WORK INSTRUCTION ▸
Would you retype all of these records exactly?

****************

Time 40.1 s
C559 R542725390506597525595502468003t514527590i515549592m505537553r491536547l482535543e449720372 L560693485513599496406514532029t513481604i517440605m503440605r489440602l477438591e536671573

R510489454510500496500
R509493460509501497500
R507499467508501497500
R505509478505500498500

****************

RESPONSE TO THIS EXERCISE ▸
Time 40.1 s
C559 R542725390506597525595502468003t514527590i515549592m505537553r491536547l482535543e449720372 L560693485513599496406514532029t513481604i517440605m503440605r489440602l477438591e536671573

R510489454510500496500
R509493460509501497500
R507499467508501497500
R505509478505500498500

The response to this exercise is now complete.